TRANSFORMING LOAN IN INVESTMENT

In the Official Gazette of Republic of North Macedonia no.99/2022, the latest amendments to the Law on Trade Companies were published, and they entered into force on April 29, 2022.

The amendments expand the conditions and opportunities for increasing the share capital of companies, by transforming the loan into an investment.

Through this text we will start from the ordinary basic capital, how it is entered and managed in the Central Registry, up to the novelties in the Law.

Basic capital of the Trade Company

The property created by investments in the company is expressed in money and represents the basic capital of the company. The basic capital of the trade company is in denars or in foreign currency and is obligatorily stated in the memorandum. The rights and obligations that the partner acquires on the basis of the investment in the share capital of the company are his share in the company.

Deposits in the basic capital

The deposits that are invested, ie deposited during the establishment of the trade company, ie during the increase of the basic capital are made available to the company. Bets can consist of money so called cash deposits, from items (movable and immovable) and rights that have property value, which can be assessed and expressed in money, the so-called non-monetary deposits or only from money, only from things or only from rights. The stakes can also consist of a loan, ie additional surcharges.

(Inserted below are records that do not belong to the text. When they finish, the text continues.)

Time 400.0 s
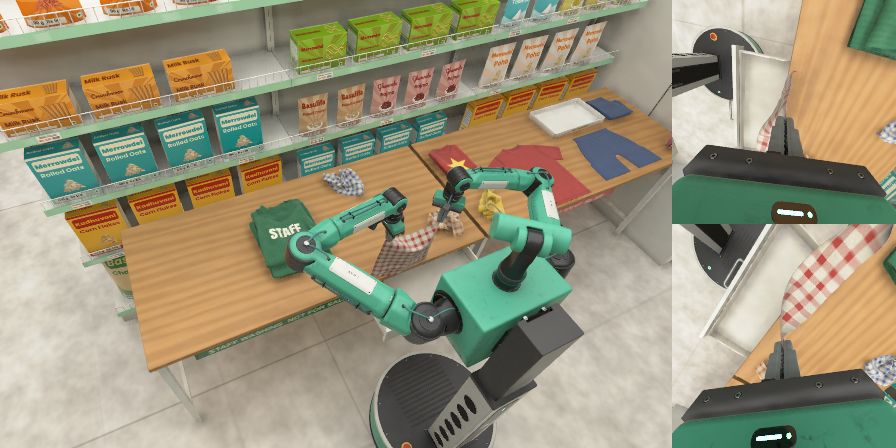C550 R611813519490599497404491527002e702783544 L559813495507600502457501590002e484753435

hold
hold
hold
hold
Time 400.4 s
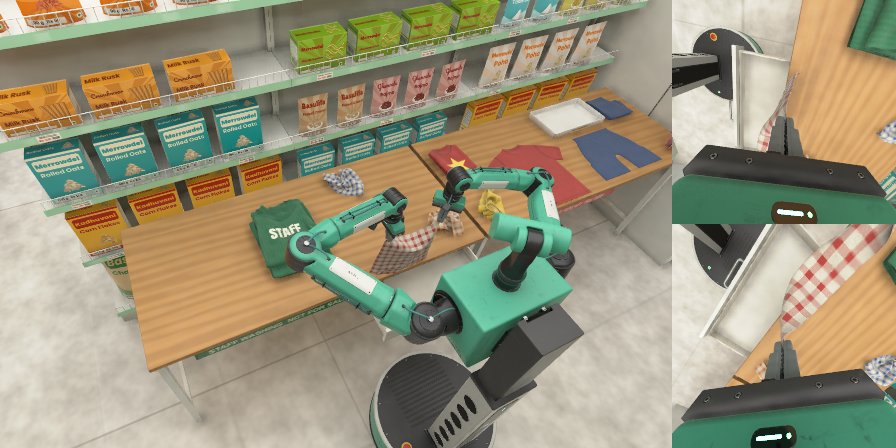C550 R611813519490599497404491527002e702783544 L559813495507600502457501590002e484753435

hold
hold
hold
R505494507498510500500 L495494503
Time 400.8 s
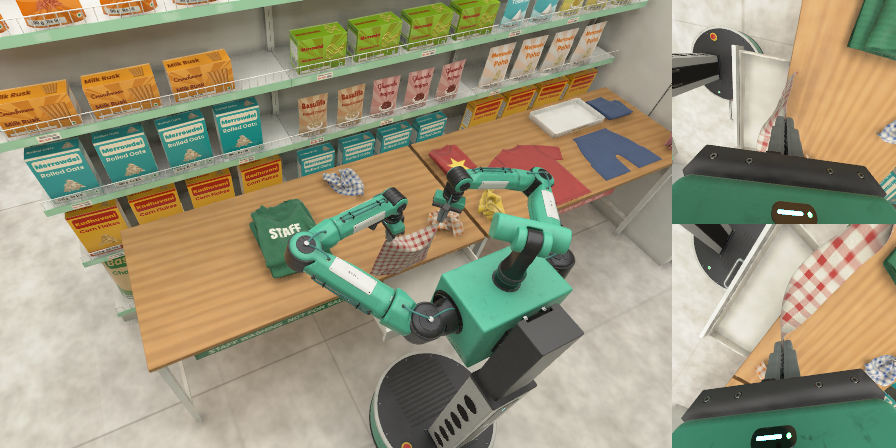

Ways to increase the share capital

Increase of the share capital is done with a decision at the meeting of the partners which has the character of a decision with which the contract for the company is amended. Increase of the share capital can be done by taking new deposits or by entering the reserves and the profit of the company in the share capital. The share capital can be increased only if all previous deposits have been paid in full.

Conditions for increasing the share capital

The decision for increase of the basic capital determines: the amount of the increase of the basic capital, the manner in which the persons who will take the investment will participate in the distribution of the profit and from when in the business year in which the basic capital is increased they will exercise this right, the amount and the part of the basic capital to be paid before submitting the application for entry in the trade register, the deadline within which the deposits should be paid and the method of payment, the type of non-monetary deposits, if the increase is made by entering non-monetary deposits, additional liabilities and other conditions under which the increase of the share capital is performed. Only with a decision for increasing of the basic capital can the persons who register and take over the deposits up to the amount of the increase be required to pay over the nominal amount of the taken over deposit as well as for the new deposits to be determined special rights. If payment is required above the nominal amount of the subscribed investment, the surplus must be paid before submitting the application for entry of the increase of the basic capital in the trade register. If the increase of the basic capital is done by depositing non-monetary deposits, it must be explicitly determined by the decision for increase of the basic capital, during which the deadline within which the non-monetary deposits must be deposited and determined.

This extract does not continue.